As readers of Savoir Faire would have noticed that Marchesa Casati has featured quite frequently on the pages of Savoir Faire. Even though she died in 1957, she has long continued to be a source of inspiration to new generations of artists, designers and people with a hankering for savoir faire and personal style.
After mounting debts (around $326 million in today’s terms) and an auction where her most treasured possessions were sold off she fled to London. At one stage the most wealthy and scandalous woman of her times, she died virtually penniless in London in 1957. Living off the charity of friends and family and in a variety of rented rooms, she lived out her days, not forsaking any of the savoir faire that she was known for in her past. She was even rumored to be seen rummaging in dustbins searching for feathers to decorate her hair.

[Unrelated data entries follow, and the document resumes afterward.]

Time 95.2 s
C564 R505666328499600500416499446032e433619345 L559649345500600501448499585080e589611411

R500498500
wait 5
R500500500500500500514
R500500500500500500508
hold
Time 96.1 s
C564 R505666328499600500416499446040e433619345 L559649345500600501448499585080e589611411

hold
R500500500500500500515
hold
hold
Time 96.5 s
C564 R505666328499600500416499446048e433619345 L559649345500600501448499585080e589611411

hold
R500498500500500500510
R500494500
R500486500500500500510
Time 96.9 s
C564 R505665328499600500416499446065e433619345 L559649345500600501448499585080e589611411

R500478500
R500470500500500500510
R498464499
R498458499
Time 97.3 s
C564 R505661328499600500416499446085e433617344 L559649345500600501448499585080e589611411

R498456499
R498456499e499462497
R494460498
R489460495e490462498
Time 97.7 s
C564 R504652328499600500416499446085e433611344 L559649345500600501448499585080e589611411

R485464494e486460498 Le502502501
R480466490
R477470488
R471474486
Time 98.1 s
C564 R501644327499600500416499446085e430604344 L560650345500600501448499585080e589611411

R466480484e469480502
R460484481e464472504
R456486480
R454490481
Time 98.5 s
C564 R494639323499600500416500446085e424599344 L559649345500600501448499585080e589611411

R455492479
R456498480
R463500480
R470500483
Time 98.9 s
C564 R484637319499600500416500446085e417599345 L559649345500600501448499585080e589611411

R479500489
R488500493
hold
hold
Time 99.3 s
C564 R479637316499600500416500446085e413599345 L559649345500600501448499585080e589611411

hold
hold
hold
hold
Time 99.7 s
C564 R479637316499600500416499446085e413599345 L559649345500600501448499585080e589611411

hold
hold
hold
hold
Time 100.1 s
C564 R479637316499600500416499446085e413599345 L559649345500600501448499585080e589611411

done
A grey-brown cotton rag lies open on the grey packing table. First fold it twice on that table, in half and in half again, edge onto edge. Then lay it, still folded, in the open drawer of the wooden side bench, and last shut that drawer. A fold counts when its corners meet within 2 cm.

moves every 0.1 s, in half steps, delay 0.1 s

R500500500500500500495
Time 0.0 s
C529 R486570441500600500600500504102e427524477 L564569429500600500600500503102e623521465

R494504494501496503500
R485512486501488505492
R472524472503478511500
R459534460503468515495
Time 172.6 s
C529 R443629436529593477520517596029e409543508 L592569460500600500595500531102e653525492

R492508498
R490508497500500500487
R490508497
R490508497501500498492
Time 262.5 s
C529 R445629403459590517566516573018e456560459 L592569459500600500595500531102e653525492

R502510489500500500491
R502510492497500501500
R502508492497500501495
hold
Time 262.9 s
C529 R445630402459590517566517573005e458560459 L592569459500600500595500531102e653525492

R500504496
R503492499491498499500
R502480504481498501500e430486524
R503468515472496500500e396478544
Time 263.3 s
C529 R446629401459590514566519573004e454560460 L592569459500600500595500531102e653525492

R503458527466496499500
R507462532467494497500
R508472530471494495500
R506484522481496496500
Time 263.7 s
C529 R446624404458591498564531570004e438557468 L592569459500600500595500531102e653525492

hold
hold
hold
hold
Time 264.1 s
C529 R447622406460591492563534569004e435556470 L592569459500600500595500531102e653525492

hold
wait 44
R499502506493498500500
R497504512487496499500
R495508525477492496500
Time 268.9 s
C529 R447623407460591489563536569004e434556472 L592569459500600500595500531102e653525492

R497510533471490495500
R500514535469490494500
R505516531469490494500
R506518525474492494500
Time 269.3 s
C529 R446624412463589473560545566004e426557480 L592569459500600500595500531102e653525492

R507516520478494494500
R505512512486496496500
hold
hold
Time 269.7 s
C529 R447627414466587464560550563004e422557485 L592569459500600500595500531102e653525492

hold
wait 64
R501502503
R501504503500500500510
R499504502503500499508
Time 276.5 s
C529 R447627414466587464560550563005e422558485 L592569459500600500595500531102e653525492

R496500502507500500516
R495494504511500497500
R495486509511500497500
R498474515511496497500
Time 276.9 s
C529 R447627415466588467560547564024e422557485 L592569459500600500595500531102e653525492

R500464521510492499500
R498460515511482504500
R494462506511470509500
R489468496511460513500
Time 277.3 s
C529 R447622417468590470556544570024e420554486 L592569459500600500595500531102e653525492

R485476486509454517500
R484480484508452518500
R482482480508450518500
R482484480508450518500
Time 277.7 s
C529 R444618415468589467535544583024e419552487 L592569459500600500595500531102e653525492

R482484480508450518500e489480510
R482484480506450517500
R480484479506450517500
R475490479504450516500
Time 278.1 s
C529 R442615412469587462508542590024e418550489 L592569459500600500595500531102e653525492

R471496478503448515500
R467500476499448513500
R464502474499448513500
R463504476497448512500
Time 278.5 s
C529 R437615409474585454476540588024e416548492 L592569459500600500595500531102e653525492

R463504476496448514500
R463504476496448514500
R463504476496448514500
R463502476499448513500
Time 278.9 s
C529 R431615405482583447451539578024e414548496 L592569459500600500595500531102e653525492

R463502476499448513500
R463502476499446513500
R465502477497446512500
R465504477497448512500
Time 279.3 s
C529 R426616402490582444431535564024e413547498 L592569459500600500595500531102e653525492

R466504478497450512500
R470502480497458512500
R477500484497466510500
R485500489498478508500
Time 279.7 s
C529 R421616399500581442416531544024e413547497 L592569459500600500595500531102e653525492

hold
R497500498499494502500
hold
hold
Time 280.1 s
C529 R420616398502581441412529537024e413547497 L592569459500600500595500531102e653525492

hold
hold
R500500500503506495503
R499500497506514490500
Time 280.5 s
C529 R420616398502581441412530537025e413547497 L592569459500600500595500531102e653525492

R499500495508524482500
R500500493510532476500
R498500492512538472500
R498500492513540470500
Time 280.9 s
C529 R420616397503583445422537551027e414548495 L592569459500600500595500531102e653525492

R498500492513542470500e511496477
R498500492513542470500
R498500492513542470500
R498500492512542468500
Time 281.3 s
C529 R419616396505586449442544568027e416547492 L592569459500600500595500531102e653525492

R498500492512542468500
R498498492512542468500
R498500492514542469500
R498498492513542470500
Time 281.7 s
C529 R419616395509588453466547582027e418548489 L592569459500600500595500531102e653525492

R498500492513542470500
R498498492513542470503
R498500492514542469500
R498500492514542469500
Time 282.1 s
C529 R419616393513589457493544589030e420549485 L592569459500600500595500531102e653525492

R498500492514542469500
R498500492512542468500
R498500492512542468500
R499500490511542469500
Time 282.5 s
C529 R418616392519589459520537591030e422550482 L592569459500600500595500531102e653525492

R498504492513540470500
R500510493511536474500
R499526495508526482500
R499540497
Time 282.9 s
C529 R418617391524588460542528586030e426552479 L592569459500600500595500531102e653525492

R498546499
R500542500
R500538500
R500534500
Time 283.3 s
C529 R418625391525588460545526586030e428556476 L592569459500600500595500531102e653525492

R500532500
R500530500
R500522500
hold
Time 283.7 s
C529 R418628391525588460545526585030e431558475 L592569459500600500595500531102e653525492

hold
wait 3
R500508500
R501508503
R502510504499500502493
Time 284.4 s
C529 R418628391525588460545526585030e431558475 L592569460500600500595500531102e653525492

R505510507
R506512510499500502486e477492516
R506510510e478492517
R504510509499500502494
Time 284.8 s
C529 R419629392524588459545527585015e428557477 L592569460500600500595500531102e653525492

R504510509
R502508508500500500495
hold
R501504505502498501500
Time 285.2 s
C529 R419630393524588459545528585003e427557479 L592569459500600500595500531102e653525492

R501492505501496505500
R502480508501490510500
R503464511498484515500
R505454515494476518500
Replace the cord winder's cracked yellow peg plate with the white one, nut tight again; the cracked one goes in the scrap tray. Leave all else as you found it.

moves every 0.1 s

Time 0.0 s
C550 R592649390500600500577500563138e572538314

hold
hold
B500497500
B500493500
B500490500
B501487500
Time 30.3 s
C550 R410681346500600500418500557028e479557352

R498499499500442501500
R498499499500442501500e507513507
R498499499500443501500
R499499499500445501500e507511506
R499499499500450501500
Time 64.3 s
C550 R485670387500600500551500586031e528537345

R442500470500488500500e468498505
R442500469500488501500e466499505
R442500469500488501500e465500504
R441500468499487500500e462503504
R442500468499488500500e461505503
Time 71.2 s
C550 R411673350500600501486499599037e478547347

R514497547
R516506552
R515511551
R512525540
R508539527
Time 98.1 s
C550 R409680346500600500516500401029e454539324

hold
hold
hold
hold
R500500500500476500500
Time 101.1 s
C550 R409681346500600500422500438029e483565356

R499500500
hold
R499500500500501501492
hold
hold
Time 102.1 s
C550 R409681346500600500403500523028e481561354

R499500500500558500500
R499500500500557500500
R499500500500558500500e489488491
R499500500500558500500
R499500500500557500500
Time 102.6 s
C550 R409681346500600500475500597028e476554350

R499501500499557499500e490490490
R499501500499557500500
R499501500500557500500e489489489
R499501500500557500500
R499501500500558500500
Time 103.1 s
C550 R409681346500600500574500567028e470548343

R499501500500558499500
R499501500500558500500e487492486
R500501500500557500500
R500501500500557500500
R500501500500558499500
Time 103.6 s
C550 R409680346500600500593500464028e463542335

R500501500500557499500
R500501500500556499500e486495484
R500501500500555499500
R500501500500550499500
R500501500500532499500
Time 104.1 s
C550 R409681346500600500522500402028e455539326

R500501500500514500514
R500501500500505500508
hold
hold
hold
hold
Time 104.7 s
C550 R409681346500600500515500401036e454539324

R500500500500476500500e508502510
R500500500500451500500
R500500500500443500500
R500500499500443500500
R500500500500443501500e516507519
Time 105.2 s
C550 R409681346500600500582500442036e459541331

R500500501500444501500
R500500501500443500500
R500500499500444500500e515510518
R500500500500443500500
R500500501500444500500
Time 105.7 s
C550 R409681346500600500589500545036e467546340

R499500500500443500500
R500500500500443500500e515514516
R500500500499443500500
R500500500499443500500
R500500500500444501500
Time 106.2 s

Her last days were also spent making collages from cut out magazines. Here the tables are turned and this time she is the artist.
She still had presence though. Quentin Crisp left us a thoroughly wonderful description of her in this period
“Quite suddenly and simply by chance, I once met a bizarre lady while taking tea with some friends in London. She arrived wearing black velvet from head to foot, her mouth painted blood red, and carrying a very tall umbrella with a decorated handle. And, you must understand, this ensemble was being worn in the middle of the day. This picturesque ruin of a woman was very tall and thin, and gave the impression of formidable strength. It was then I was introduced to the Marchesa Luisa Casati for the first and last time. She had made her entrance into that room looking wonderful and saying very little. She wasn’t beautiful—she was spectacular. Here was a woman possessing a presence one would never forget. “
Her biographers Ryersson and Yaccarino tell us, "A later acquaintance recalled how Luisa invited him for gracious dinners of tinned food, and of her habit of telephoning him to ask with adventurous enthusiasm: 'I have ten shillings. Shall we have a bottle of cheap wine or go for a taxi ride?'" This was a life where money may have been squandered, but pleasure was not.
She died at her last residence, 32 Beaufort Gardens in on 1 June 1957, aged 76 and interred in Brompton Cemetery. The quote "Age cannot wither her, nor custom stale her infinite variety" from Shakespeare's Antony and Cleopatra was inscribed on her tombstone. She was buried wearing not only her black and leopard skin finery but also a pair of false eyelashes. She shares her coffin with one of her beloved stuffed Pekinese dogs, which she was in the habit of getting stuffed when they died with the bills sent to her daughter for payment.